As President Joe Biden unveils an ambitious target this week to cut the nation’s climate-warming emissions, his administration is also taking steps to refute critics who say it’ll put large numbers of American jobs at risk.

Administration officials such as White House climate adviser Gina McCarthy and Energy Secretary Jennifer Granholm have events scheduled on Monday to make the case that the president’s fight against climate change will be a net gain for employment, creating more jobs than it will eliminate.

“This administration is focused on ‘clean energy means jobs’ and we want to create jobs in every corner of the country,” Granholm said at a forum held by BloombergNEF last week. “It’s really about equity and jobs and deployment of clean energy.”

Granholm is scheduled to speak Monday at an event featuring AFL-CIO President Richard Trumka entitled “Accelerating the Energy Transition to Deep Decarbonization: Infrastructure, Jobs and Equity.” It follows another featuring McCarthy and labor leaders being put on by the World Resources Institute.

Separately, United Mine Workers of America President Cecil E. Roberts Jr. is appearing Monday morning with West Virginia Senator Joe Manchin, a Democrat focused on helping workers in the state’s coal industry.
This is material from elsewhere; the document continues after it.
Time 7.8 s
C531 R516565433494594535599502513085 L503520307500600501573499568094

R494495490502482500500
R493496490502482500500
A pledge to reduce U.S. greenhouse gas emissions by about 50% from 2005 levels by the end of the decade, which Biden is expected to announce this week, would require dramatic changes to the nation’s power plants, automobiles, oil wells and agriculture.

Biden and the rest of his team have been pitching the idea as an economic opportunity, an argument that will be central to winning public support.

Not everyone’s convinced.

“From our analysis, the cumulative impacts of the Biden climate agenda will be to kill good-paying jobs, many of which are union jobs, to reduce American competitiveness, and to make us more dependent on China for our energy,” said Tom Pyle, an adviser to former President Donald Trump and president of the American Energy Alliance, a free-market advocacy group.
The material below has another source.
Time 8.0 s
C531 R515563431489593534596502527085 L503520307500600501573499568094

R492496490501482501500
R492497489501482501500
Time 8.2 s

Trump campaigned on promises to save the coal industry, and miners’ jobs, by rolling back climate initiatives from the Obama administration, but his efforts didn’t lead to an industry resurgence.

Coal Jobs

The U.S. had about 47,400 coal mining jobs as of January 2020—about 7% fewer than when Trump was inaugurated in January 2017—- before the Covid pandemic crushed more of them.

That’s a far cry from the 863,000 coal miners in 1923, the heyday for the industry’s employment in the U.S., and before automation and sweeping changes in railroads, steelmaking, home heating and electric power generation.

“Energy transition and labor policies must be based on more than just promises down the road,” Roberts, the mineworkers chief, said in a statement. “We want to discuss how miners, their families and their communities can come out of this transition period and be certain that they will be in as good or better shape than they are today.”

One challenge for the Biden administration has been getting unions, a key Democratic constituency, on board with the president’s climate plans.

Biden’s decision to cancel the Keystone XL oil pipeline as one of his first actions after becoming president angered labor groups representing pipefitters and other workers who lost their jobs as a result.

Other Biden environmental goals, such as increasing the use of electric vehicles, have drawn concerns from unions that fear such a move could imperil the jobs of autoworkers.